Someone in the distance screamed, punctuating his words. The screams seemed to be getting less frequent. None of them knew whether this was a good thing. None of them wanted to be the one who guessed wrong.

“All right,” said Shawn finally. They all knew that his consent was just a formality—his leadership was always conditional on the other members of the group wanting to do what he told them to do, and getting a bunch of fans to do anything was a lot like herding cats—but formalities can help a lot, when you let them. “Take Rebecca and anything you think you might need. Report back here.”

“All right. And, boss?”

“Yeah?”

“If we don’t come back in half an hour, don’t send anyone looking for us. Either we’ve made it out and we’re coming back with help, or we didn’t make it and we’re not coming back at all. There’s no sense in you throwing good people into a meat grinder for our sakes.”

For a long moment, Shawn didn’t say anything. Then he nodded and saluted the other man. “Good luck, soldier.”

“Oorah,” replied Dwight solemnly as he returned the salute.

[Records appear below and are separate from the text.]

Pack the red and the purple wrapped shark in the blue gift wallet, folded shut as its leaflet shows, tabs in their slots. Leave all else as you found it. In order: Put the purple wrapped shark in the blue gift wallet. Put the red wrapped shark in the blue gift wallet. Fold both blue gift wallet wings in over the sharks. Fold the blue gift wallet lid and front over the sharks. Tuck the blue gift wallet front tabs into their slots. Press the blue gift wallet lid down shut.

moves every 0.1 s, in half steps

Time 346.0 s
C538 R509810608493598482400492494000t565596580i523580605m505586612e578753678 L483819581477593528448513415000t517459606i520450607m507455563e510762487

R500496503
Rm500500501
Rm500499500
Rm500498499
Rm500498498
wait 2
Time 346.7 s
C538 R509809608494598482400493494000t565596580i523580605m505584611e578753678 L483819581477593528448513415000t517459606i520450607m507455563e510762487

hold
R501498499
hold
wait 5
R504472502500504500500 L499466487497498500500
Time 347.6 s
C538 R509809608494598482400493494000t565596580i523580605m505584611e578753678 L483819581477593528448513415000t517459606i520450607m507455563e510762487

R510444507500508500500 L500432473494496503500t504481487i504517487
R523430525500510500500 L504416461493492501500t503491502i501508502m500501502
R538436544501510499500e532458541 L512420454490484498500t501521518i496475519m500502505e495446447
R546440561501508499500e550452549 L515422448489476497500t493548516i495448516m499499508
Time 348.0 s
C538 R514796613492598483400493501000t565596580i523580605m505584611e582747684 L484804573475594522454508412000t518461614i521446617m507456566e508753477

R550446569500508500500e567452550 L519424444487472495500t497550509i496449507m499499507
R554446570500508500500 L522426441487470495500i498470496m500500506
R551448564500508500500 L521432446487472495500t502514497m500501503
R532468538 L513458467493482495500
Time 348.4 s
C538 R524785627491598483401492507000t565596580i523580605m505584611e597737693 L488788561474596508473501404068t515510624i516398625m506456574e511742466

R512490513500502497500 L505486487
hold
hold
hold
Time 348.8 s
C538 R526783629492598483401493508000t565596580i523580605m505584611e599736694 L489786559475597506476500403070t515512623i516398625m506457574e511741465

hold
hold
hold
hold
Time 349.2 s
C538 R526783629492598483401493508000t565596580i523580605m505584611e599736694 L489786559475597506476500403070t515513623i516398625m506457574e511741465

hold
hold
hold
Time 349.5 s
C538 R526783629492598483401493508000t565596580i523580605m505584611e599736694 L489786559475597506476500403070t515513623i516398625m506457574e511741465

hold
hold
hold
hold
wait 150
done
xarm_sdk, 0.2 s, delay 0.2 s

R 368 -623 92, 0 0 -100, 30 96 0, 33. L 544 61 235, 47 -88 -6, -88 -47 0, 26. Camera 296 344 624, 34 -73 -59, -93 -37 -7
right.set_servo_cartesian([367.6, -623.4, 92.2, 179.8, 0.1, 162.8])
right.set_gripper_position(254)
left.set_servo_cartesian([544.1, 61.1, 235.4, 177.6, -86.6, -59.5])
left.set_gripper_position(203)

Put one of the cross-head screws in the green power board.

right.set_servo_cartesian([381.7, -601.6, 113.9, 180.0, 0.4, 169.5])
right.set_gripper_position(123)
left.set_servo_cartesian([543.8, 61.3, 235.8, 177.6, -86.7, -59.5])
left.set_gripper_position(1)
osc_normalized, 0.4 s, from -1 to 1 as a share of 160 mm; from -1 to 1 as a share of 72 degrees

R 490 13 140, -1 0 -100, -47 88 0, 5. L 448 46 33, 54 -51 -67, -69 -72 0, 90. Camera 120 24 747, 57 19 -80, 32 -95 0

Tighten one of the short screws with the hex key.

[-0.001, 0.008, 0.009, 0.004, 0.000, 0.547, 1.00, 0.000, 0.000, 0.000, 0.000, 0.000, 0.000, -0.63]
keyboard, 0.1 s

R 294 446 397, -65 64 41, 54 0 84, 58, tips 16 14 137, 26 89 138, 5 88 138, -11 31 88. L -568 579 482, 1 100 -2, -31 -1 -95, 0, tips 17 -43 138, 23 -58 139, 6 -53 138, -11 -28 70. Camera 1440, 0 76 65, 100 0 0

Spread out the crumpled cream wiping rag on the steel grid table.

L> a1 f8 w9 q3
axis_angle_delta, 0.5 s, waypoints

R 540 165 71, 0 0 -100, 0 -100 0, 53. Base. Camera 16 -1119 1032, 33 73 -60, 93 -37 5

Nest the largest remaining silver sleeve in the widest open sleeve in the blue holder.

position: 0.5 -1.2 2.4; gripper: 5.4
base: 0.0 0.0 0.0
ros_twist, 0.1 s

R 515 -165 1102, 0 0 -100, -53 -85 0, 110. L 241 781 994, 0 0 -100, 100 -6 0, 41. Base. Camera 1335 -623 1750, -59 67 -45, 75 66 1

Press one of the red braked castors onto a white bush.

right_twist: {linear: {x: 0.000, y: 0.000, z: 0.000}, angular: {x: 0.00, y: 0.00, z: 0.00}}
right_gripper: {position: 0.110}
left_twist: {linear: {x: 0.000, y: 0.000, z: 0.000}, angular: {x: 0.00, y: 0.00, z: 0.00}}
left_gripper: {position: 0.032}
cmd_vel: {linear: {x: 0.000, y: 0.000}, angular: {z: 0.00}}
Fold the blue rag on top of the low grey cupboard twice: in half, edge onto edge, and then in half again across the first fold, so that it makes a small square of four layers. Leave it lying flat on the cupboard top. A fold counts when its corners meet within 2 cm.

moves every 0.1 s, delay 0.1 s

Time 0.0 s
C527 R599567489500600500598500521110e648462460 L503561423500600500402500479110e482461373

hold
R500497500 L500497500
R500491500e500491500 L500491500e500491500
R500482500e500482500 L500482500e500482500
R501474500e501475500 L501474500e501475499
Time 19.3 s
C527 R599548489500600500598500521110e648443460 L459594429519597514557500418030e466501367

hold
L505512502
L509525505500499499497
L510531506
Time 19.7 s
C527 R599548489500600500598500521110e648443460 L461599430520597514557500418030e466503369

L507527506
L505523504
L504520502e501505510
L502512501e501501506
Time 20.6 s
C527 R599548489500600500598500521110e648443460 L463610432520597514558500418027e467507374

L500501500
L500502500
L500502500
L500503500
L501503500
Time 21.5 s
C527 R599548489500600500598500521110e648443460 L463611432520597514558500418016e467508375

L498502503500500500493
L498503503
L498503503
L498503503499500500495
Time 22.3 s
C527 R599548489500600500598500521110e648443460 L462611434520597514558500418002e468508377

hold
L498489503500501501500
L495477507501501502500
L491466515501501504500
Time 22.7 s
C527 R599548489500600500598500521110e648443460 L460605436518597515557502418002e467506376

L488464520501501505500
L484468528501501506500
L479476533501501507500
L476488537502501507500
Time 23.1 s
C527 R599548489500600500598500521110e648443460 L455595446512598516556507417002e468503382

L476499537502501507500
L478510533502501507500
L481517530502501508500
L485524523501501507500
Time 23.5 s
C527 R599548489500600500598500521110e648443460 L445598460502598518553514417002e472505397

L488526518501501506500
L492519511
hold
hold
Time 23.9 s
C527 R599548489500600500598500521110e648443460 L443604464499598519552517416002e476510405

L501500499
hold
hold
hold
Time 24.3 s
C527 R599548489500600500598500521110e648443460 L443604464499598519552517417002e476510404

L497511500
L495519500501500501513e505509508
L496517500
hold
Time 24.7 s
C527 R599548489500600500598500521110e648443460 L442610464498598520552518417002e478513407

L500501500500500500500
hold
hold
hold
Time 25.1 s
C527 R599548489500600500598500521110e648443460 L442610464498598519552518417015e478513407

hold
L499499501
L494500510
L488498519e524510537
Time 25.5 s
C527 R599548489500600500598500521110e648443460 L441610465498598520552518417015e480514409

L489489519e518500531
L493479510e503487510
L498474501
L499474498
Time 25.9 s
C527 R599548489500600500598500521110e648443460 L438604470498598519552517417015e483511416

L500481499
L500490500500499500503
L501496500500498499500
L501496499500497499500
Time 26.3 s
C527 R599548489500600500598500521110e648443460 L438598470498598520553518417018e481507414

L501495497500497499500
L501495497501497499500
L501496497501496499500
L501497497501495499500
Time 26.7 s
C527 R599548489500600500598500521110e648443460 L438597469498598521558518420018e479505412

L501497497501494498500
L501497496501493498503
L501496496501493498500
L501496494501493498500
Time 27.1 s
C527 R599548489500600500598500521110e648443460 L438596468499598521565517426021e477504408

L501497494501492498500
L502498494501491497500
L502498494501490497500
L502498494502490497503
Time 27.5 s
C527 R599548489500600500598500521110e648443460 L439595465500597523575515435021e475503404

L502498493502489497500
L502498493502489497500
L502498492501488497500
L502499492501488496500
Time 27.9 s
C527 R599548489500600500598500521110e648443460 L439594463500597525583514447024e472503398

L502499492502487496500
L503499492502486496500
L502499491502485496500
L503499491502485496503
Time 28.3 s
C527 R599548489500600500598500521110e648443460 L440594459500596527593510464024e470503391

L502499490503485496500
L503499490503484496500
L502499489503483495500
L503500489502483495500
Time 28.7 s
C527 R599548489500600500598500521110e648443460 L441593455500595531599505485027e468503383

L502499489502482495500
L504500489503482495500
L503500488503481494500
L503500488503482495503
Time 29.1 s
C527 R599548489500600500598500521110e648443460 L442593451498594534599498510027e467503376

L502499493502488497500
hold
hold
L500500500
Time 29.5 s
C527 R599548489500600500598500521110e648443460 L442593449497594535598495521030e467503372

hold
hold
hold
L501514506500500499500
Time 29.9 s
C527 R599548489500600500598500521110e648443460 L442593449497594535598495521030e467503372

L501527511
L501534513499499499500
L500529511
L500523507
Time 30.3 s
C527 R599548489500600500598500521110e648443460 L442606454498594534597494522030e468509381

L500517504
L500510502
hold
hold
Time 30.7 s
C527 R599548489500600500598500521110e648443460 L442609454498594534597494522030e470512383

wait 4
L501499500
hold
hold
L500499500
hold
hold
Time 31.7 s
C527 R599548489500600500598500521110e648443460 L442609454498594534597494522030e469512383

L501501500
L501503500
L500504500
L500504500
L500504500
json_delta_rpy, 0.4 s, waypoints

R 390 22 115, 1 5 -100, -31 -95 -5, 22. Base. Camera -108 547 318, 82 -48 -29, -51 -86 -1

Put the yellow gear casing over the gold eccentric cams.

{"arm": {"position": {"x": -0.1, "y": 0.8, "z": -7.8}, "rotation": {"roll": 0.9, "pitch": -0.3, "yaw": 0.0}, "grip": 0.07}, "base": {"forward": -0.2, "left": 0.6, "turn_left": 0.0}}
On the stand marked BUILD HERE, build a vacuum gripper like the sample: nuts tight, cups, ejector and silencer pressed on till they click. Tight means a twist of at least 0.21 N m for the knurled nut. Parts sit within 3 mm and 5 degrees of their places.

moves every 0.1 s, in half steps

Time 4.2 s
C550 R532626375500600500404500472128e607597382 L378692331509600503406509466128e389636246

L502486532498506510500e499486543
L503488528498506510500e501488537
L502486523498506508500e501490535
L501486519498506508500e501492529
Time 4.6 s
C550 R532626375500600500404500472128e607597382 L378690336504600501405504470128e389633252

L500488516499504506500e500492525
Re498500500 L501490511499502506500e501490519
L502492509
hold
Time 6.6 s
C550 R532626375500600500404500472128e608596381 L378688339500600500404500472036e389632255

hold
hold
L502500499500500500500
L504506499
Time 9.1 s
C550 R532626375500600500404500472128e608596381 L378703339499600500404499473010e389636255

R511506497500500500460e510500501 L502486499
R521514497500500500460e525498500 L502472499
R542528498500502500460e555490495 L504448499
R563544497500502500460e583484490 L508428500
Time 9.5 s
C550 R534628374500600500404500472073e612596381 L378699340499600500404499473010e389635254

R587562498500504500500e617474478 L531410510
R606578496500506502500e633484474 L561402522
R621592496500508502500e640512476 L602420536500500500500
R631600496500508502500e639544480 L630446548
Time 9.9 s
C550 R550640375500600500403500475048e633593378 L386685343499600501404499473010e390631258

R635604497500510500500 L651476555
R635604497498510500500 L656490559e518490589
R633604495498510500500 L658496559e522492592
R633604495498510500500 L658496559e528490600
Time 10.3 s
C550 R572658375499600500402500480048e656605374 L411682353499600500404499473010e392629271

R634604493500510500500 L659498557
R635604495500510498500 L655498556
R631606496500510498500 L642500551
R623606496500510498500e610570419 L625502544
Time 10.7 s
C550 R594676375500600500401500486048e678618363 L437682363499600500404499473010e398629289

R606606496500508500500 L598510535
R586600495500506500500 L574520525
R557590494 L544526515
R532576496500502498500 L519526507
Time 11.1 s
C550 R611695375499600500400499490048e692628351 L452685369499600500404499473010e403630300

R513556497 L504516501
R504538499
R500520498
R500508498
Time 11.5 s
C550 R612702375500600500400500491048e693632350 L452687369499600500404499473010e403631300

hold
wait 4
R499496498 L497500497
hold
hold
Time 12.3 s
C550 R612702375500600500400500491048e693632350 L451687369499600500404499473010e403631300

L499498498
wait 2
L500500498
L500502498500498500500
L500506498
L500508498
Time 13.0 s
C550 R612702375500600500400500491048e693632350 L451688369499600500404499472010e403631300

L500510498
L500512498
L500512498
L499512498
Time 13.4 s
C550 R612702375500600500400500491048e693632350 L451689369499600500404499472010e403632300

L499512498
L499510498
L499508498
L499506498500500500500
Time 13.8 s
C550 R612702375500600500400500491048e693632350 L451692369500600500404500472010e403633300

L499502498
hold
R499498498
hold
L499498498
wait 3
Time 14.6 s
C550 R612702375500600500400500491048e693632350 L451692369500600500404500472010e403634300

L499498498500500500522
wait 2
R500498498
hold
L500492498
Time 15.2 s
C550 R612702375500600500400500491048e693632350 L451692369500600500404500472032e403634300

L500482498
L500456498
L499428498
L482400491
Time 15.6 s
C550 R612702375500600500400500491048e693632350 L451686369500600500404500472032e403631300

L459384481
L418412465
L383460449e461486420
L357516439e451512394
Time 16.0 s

Somehow, the strangeness of the moment did nothing to rob the traditional battle cry of the United States Marines of its efficacy. Then he turned and walked away, off to find Rebecca.

Lynn Tutt stepped up next to her husband, watching Dwight go. “Is it silly of me to be afraid that we’re never going to see him again?” she asked.

“No,” said Shawn. “You’re not the only one.”

“Oh, good. I’d hate to be silly right now.”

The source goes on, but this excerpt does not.